Les Nuits de Cabiria (Le Notti di Caberia) (1957) de Federico Fellini
Giulietta Masina en état de grâce, une alchimie parfaite entre le maestro Federico et la piccola Giuletta qui dans ses délires de doux dingues n'est pas sans me rappeler un autre grand couple de cinéma, celui formé par Gena Rowlands et Cassavetes: les mines boudeuses, les gestes agressifs ou nonchalants de Cabiria ne sont pas sans faire écho - dans ma mémoire, po dans la réalité historique - à certaines passages d'Une Femme sous Influence ou d'Opening Night. C'est dire - un prix d'interprétation à Cannes en tout cas pas volé.
Cabiria, n'est donc qu'une simple prostituée, fière d'avoir tout de même sa maison mais d'une naïveté terrible, puisqu'elle se fait détrousser dès le début du film par son pseudo-protecteur - manquant d'ailleurs de se noyer dans l'histoire. Mais elle est toujours partante pour aller de l'avant et on la suit au gré de ses rencontres: elle va passer des bras d'un acteur célèbre qui l'enferme dans sa salle de bain le temps de se raccommoder avec sa femme, à ceux d'un quidam charmé par son innocence lors d'un spectacle d'hypnotisme, aura une passade mystique avant de se rendre compte que toutes ces dévotions sont parfaitement ridicules et inutiles, rencontrera une âme charitable qui fait sa tournée hebdomadaire dans les bidonvilles romains, un prêtre "de grand chemin" auquel elle aimerait raconter son passé pour mieux l'expier... avant de tomber à nouveau de très haut... Jouant de malchance, elle se rendra compte que les hommes n'en ont jamais que pour son argent et cette fin ultra-tristounette sera sauvée in extremis par quelques saltimbanques qui jouent autour d'elle: chez Fellini tant qu'il y a de la vie et de la musique, il y a de l'espoir.

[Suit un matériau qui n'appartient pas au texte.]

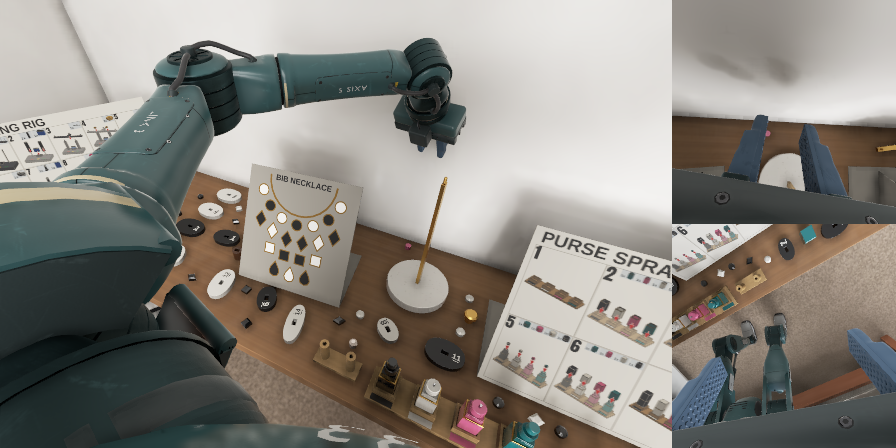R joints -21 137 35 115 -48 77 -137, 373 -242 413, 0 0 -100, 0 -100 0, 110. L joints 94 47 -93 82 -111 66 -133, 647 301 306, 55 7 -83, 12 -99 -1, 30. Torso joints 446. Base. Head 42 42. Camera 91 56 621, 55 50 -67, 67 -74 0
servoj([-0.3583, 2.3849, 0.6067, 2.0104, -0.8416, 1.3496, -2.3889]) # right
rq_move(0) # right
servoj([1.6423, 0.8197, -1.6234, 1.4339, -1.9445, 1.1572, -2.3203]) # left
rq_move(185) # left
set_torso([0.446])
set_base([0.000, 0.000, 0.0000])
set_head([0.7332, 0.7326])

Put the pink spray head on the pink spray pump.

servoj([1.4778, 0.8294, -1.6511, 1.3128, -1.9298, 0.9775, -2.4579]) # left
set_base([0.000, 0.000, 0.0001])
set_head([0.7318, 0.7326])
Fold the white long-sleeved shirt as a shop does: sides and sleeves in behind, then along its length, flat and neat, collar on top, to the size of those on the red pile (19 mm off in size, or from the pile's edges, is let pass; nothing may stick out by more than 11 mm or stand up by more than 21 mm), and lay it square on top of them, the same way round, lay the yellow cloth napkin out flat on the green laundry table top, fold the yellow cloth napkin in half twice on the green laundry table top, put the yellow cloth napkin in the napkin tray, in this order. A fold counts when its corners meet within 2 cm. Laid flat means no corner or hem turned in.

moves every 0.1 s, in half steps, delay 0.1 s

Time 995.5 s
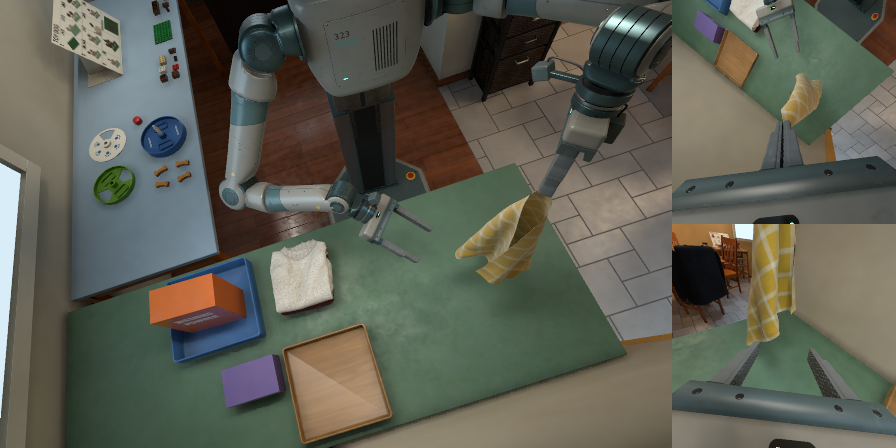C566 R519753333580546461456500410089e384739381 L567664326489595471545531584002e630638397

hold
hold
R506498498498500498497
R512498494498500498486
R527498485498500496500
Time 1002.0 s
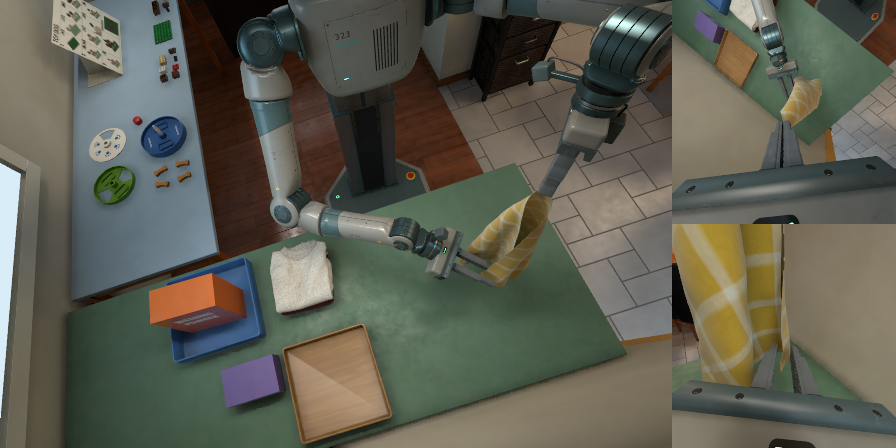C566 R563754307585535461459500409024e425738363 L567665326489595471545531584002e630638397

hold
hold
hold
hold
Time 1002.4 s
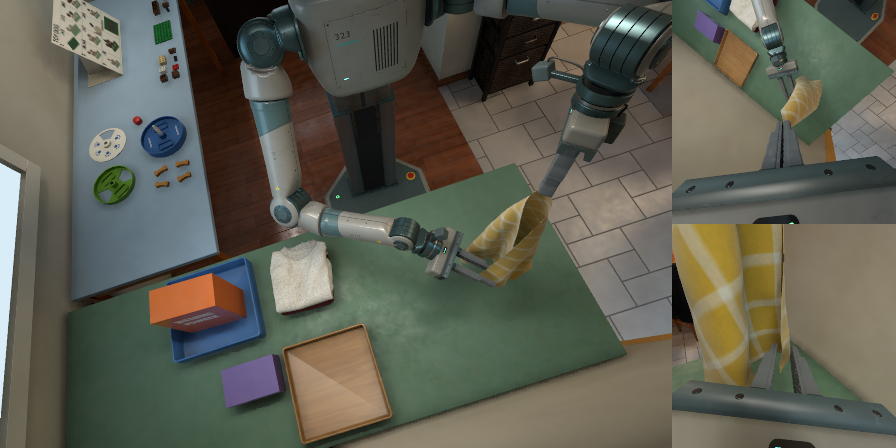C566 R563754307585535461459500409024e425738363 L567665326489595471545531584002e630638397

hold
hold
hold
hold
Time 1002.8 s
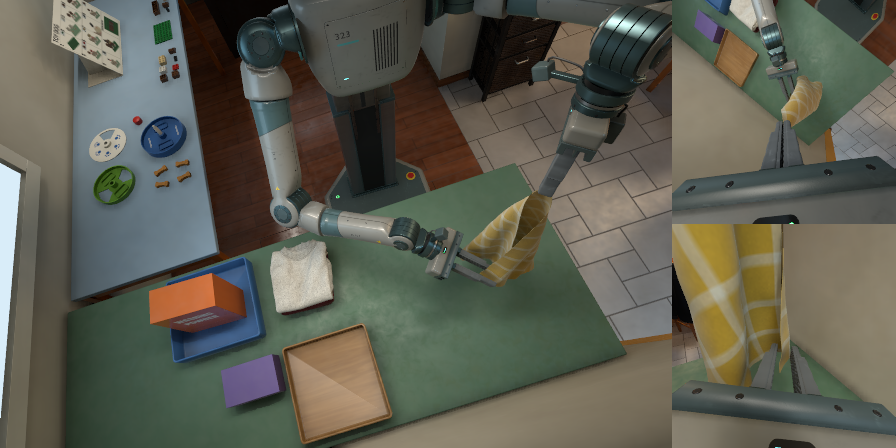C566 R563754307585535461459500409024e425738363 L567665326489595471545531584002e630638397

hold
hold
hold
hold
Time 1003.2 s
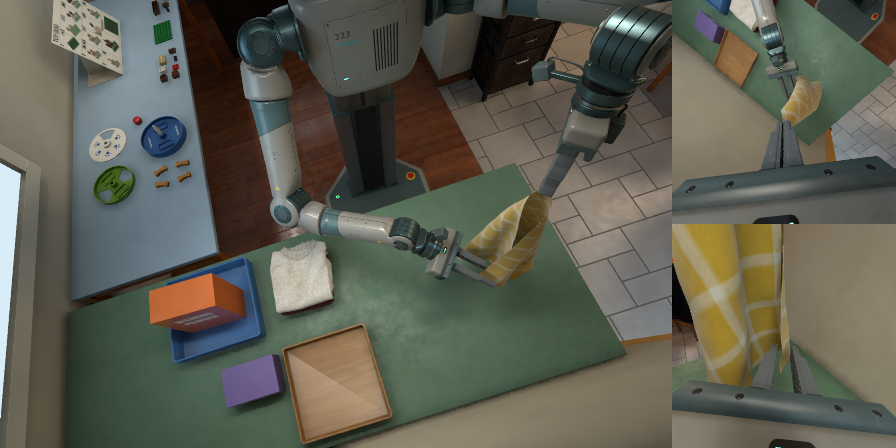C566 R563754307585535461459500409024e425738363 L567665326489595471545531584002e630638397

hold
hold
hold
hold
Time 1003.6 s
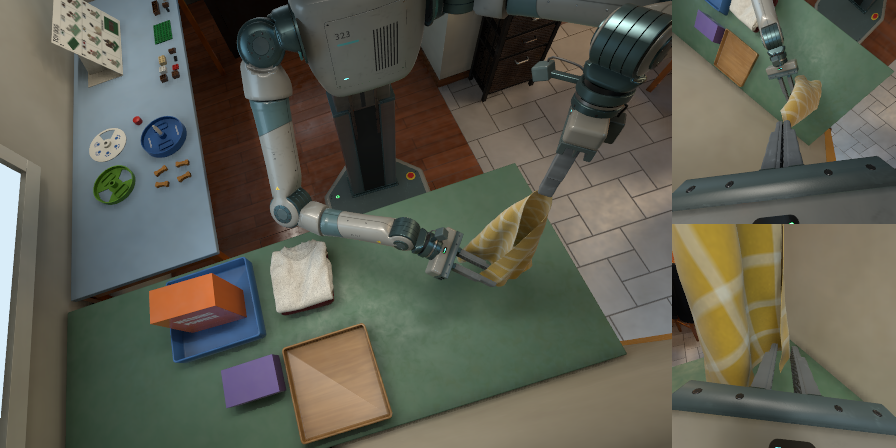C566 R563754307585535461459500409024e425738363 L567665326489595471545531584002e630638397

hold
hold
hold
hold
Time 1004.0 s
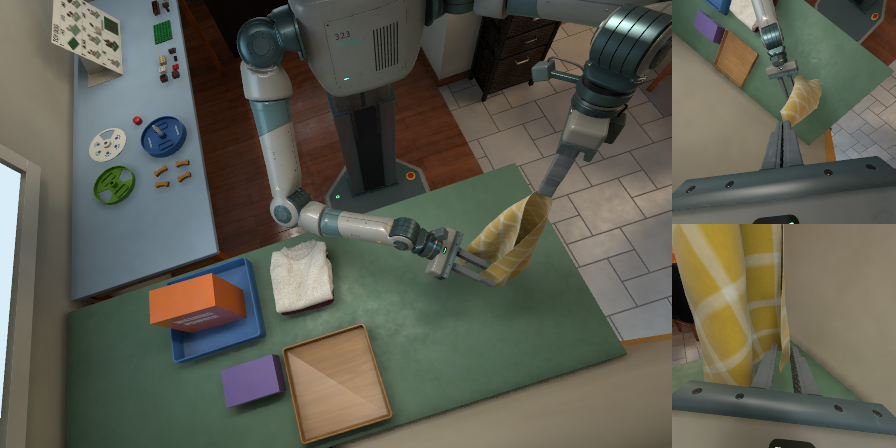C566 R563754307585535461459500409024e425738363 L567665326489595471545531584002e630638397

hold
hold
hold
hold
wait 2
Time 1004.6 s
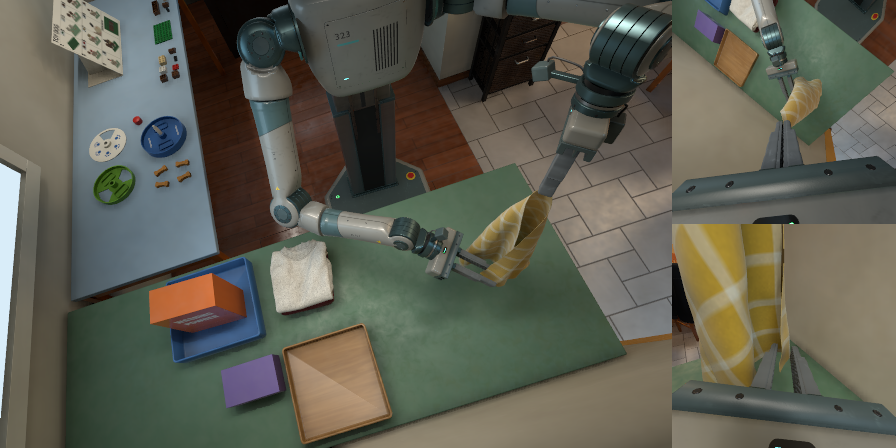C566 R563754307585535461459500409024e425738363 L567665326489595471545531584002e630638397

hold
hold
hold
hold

Masina fait un grand numéro, dans ses danses qu'elle improvise dans les night-club ou dans la rue, en se laissant parfois déborder par son tempérament, en se lançant à la tête d'une prostituée qui la provoque, dans cette sublime séquence d'équilibriste -elle joue les yeux fermés en se croyant au bras d'un homme- lors du spectacle de l'hypnotiseur (sa candeur balaie véritablement tout sur son passage, laissant les spectateurs muets), dans cette lumière d'espoir que l'on peut percevoir dans ses yeux-loupiottes lorsqu'elle a enfin l'opportunité de quitter son ancienne vie, dans ce cri de désespoir qu'elle lâche alors qu'on l'abandonne à nouveau, dans ce pâle sourire final avec cette larme en forme de virgule sous l'oeil gauche - plus volontaire que jamais pour ne pas se laisser engloutir par cette vie bien trop souvent misérable. La musique de Rota se fait peut-être moins dominante que dans d'autres films, mais le sens de la mise en scène chez Fellini, sans être aussi spectaculaire que dans ses oeuvres ultérieures, est déjà bien présent: ainsi toutes les scènes "de rue" ou Cabiria patiente la nuit avec ses amis en attendant l'éventuel pigeon qui n'arrive jamais, ou encore cette séquence qui grouille de monde à la gare où Cabiria retrouve celui qui se targue d'être l'homme de sa vie - excellente composition de François Perrier au passage notamment dans la scène hitchcockienne sur le promontoire qui domine la mer.
Un Fellini qui n'oublie jamais toutes les petites misères et les faiblesses humaines sans jamais teinter son récit d'un quelconque misérabilisme (et c'est en cela qu'il est grand) grâce à cette énergie dévorante et salvatrice, cette humanité, qui habitent chacun de ses personnages. Le maestro oui, dont il ne faut jamais oublier les talents de direction d'acteurs.